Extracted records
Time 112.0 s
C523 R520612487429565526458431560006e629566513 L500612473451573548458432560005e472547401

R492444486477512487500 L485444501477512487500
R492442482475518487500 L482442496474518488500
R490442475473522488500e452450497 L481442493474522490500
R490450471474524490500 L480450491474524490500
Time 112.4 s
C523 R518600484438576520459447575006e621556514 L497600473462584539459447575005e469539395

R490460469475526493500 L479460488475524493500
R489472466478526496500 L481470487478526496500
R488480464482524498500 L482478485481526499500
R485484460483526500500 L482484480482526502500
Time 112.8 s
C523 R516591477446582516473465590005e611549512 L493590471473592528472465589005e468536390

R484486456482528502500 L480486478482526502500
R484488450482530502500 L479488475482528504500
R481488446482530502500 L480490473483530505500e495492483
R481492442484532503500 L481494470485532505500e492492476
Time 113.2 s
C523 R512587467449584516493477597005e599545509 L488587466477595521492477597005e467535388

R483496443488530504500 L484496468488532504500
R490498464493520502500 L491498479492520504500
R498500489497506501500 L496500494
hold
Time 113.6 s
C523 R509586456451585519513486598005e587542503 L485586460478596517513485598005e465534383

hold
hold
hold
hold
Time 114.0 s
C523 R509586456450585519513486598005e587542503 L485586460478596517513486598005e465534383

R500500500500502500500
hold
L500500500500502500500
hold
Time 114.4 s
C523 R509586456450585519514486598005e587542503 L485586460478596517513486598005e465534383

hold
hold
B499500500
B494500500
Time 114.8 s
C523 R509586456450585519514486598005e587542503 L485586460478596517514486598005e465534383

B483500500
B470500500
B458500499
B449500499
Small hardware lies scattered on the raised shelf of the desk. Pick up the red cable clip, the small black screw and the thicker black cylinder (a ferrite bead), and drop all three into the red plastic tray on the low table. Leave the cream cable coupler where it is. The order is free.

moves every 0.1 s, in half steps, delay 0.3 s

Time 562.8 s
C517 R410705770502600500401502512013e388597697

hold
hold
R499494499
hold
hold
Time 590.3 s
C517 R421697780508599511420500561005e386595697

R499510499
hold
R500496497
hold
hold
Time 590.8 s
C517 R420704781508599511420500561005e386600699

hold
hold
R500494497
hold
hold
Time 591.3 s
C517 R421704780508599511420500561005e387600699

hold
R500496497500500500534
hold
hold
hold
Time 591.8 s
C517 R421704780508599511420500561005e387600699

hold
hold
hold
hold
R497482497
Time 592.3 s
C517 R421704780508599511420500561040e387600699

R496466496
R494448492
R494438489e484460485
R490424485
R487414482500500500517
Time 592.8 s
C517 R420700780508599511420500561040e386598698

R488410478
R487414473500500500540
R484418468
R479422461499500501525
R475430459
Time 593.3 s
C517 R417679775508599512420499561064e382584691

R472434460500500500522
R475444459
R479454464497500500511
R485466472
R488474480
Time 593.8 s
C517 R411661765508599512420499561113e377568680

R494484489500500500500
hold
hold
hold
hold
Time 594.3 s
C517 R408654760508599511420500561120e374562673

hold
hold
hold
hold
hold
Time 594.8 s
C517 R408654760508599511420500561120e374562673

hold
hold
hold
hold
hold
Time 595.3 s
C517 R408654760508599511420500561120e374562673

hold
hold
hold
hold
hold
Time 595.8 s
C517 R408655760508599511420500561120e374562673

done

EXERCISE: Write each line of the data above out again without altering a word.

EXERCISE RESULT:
Time 112.0 s
C523 R520612487429565526458431560006e629566513 L500612473451573548458432560005e472547401

R492444486477512487500 L485444501477512487500
R492442482475518487500 L482442496474518488500
R490442475473522488500e452450497 L481442493474522490500
R490450471474524490500 L480450491474524490500
Time 112.4 s
C523 R518600484438576520459447575006e621556514 L497600473462584539459447575005e469539395

R490460469475526493500 L479460488475524493500
R489472466478526496500 L481470487478526496500
R488480464482524498500 L482478485481526499500
R485484460483526500500 L482484480482526502500
Time 112.8 s
C523 R516591477446582516473465590005e611549512 L493590471473592528472465589005e468536390

R484486456482528502500 L480486478482526502500
R484488450482530502500 L479488475482528504500
R481488446482530502500 L480490473483530505500e495492483
R481492442484532503500 L481494470485532505500e492492476
Time 113.2 s
C523 R512587467449584516493477597005e599545509 L488587466477595521492477597005e467535388

R483496443488530504500 L484496468488532504500
R490498464493520502500 L491498479492520504500
R498500489497506501500 L496500494
hold
Time 113.6 s
C523 R509586456451585519513486598005e587542503 L485586460478596517513485598005e465534383

hold
hold
hold
hold
Time 114.0 s
C523 R509586456450585519513486598005e587542503 L485586460478596517513486598005e465534383

R500500500500502500500
hold
L500500500500502500500
hold
Time 114.4 s
C523 R509586456450585519514486598005e587542503 L485586460478596517513486598005e465534383

hold
hold
B499500500
B494500500
Time 114.8 s
C523 R509586456450585519514486598005e587542503 L485586460478596517514486598005e465534383

B483500500
B470500500
B458500499
B449500499
Small hardware lies scattered on the raised shelf of the desk. Pick up the red cable clip, the small black screw and the thicker black cylinder (a ferrite bead), and drop all three into the red plastic tray on the low table. Leave the cream cable coupler where it is. The order is free.

moves every 0.1 s, in half steps, delay 0.3 s

Time 562.8 s
C517 R410705770502600500401502512013e388597697

hold
hold
R499494499
hold
hold
Time 590.3 s
C517 R421697780508599511420500561005e386595697

R499510499
hold
R500496497
hold
hold
Time 590.8 s
C517 R420704781508599511420500561005e386600699

hold
hold
R500494497
hold
hold
Time 591.3 s
C517 R421704780508599511420500561005e387600699

hold
R500496497500500500534
hold
hold
hold
Time 591.8 s
C517 R421704780508599511420500561005e387600699

hold
hold
hold
hold
R497482497
Time 592.3 s
C517 R421704780508599511420500561040e387600699

R496466496
R494448492
R494438489e484460485
R490424485
R487414482500500500517
Time 592.8 s
C517 R420700780508599511420500561040e386598698

R488410478
R487414473500500500540
R484418468
R479422461499500501525
R475430459
Time 593.3 s
C517 R417679775508599512420499561064e382584691

R472434460500500500522
R475444459
R479454464497500500511
R485466472
R488474480
Time 593.8 s
C517 R411661765508599512420499561113e377568680

R494484489500500500500
hold
hold
hold
hold
Time 594.3 s
C517 R408654760508599511420500561120e374562673

hold
hold
hold
hold
hold
Time 594.8 s
C517 R408654760508599511420500561120e374562673

hold
hold
hold
hold
hold
Time 595.3 s
C517 R408654760508599511420500561120e374562673

hold
hold
hold
hold
hold
Time 595.8 s
C517 R408655760508599511420500561120e374562673

done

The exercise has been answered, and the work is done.